Болит голова. Я открываю глаза и нахожу, что моя комната напоминает внутренность самолета АН-2. Ребристый потолок, на одном ребре кольцо для люльки. Маленькое окошечко, из которого видна собачья конура. Дверь тоже низкая: пригибаешься, как парашютист, и вываливаешься в бабкину половину.
Впятером они поместятся: трое сядут на кровать, один на стул, один на подоконник.
Глушко заходит в самолет последним, садится у двери. Он самый тяжелый и будет прыгать первым. За ним прыгнет Золотарев, потом по порядку Великанов, Зарубин, Карпухин.
Я сижу у кабины.

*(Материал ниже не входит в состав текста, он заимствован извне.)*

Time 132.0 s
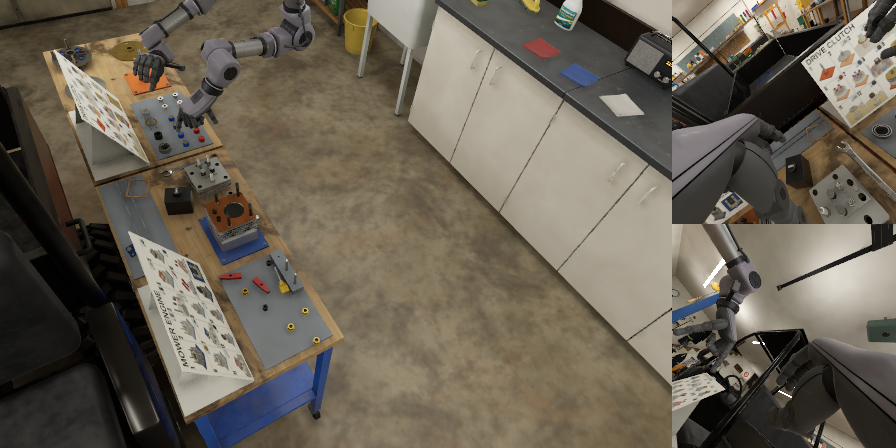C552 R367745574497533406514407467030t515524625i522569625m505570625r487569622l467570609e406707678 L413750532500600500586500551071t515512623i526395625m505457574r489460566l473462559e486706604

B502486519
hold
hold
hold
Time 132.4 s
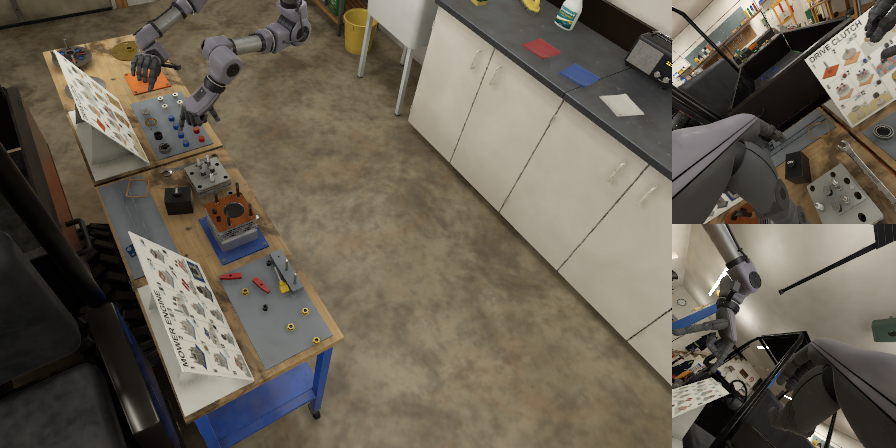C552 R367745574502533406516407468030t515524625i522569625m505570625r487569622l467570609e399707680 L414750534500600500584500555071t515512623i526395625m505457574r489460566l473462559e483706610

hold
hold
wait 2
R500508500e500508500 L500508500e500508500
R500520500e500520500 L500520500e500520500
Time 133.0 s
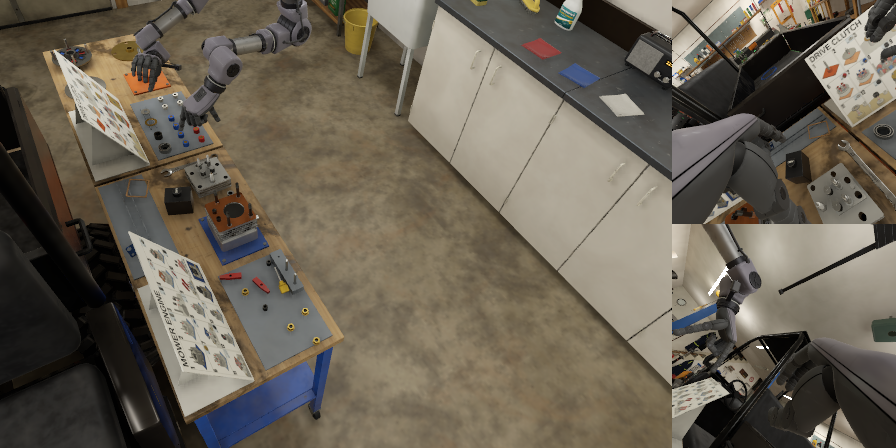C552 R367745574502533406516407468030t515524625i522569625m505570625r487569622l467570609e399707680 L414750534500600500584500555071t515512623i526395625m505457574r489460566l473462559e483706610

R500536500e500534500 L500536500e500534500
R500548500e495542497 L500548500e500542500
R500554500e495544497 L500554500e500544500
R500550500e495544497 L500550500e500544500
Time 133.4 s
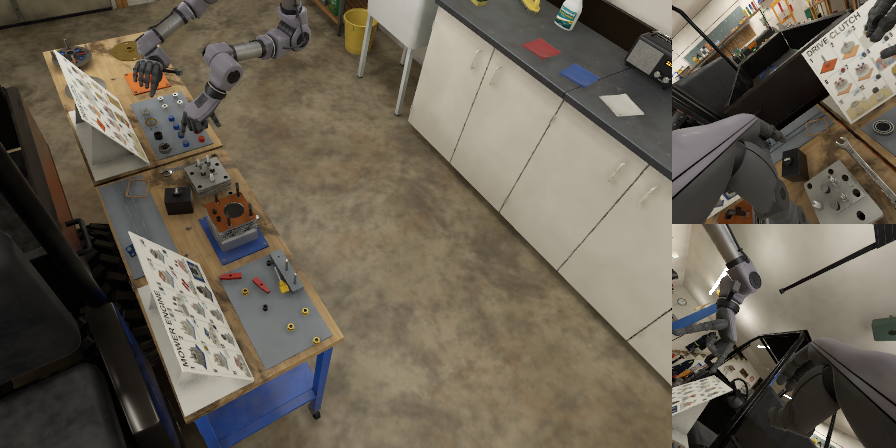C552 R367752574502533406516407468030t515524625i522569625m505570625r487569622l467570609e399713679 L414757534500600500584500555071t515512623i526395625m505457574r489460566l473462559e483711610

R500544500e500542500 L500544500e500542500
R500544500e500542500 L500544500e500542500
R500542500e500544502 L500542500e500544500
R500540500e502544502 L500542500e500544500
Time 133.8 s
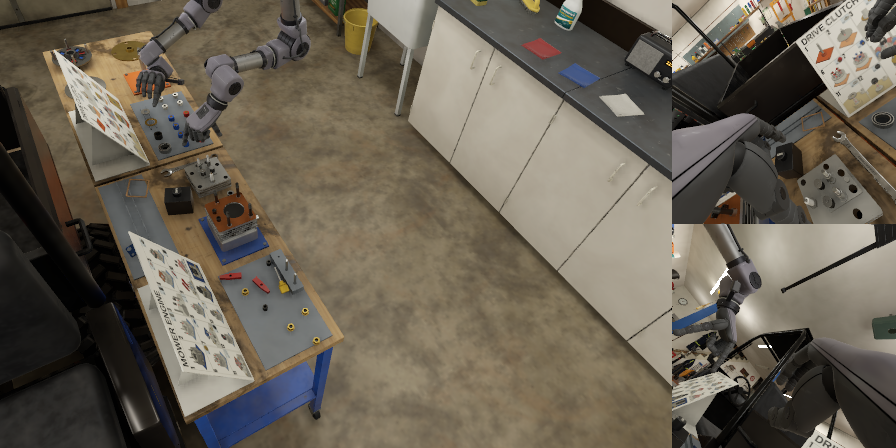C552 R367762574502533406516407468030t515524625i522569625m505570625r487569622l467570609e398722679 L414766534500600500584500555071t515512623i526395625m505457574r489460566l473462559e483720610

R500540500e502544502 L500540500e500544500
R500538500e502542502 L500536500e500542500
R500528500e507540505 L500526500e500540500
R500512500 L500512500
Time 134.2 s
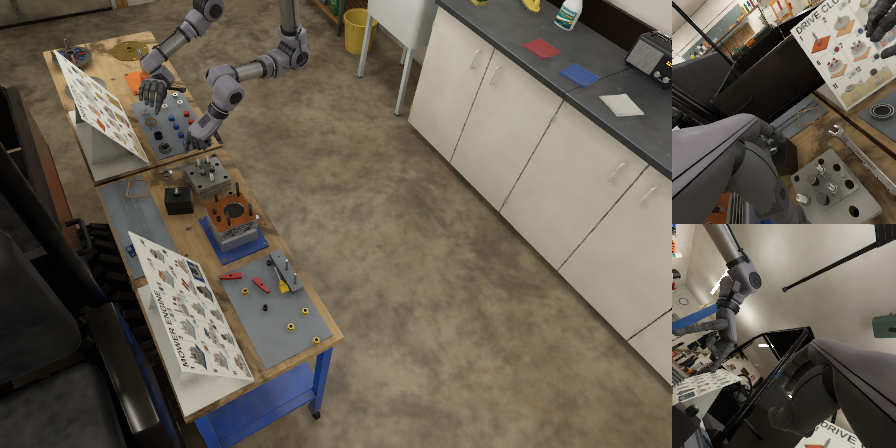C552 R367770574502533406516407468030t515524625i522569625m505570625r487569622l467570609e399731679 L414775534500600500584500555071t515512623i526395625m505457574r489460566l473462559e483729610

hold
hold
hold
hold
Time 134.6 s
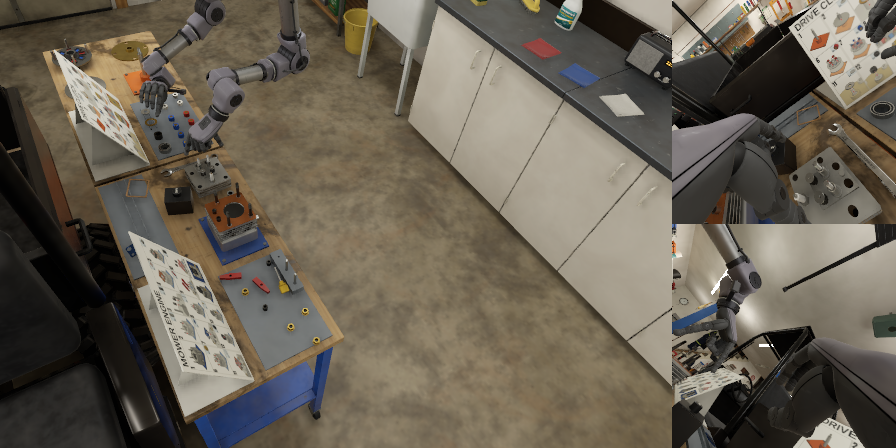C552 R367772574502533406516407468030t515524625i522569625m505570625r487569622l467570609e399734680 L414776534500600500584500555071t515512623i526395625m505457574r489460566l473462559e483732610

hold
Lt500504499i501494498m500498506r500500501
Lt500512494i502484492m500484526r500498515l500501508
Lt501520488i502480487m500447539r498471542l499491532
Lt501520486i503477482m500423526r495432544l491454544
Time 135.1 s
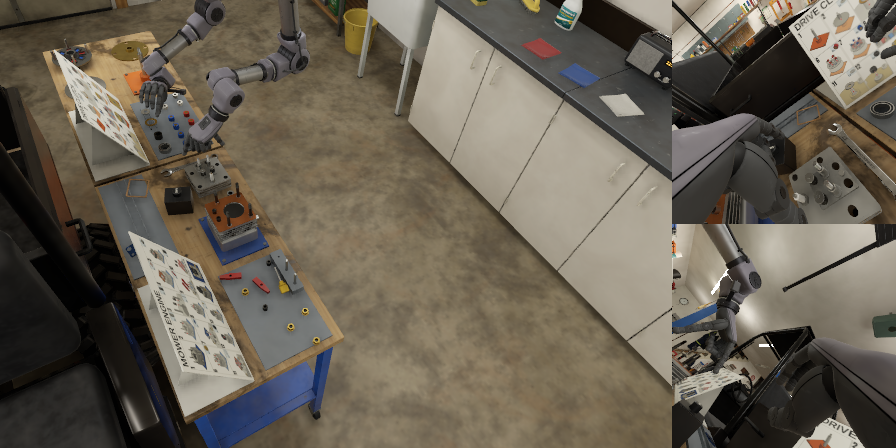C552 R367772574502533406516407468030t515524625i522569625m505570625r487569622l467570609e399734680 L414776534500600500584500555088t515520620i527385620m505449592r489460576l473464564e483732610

Глушко не ощущает тяжести двух парашютов, а у меня лямки врезаются в лядащие бедра. Может, оттого и голова болит, от тяжести?
Гул в ушах. Самолет приближается к площадке приземления. Сидим вполоборота к двери. Лица зеленые и почему-то все улыбаются. Из кабины машут белым флажком. Правую руку обматываю резинкой, которая на вытяжном кольце, поднимаюсь вслед за Димой. Из кабины выходит человек. Зарубин говорит, что это Щапов. Пусть будет так, я знаю одно, что он должен открыть дверь. Саша Глушко сильно пригнулся. Он спокоен, и улыбка у него не такая зеленая, как у других. Впереди меня дрожит Зарубин. Ага, вот она, настоящая проверка человеческих качеств!
Гудит сирена — ее едва слышно из-за рева мотора. В хвостовой части самолета зажигается зеленый огонек. Щапов распахивает дверь и кричит: «А ну, кто смелый?»
Сашка отпихивает его плечом, прицеливается секунду, упираясь левой ногой в угол проема, и прыгает.
Крадусь к двери мелкими шажками. Придерживаю рукой запасной парашют. Если что, он меня спасет. В воздухе надо осмотреть купол и, если будет нужда, рвануть левой рукой кольцо запасного.
Зарубин спокойно садится на пол у двери. Я не успеваю ничего сообразить и прыгаю через его голову. Это запрещено, но попробуйте меня остановить!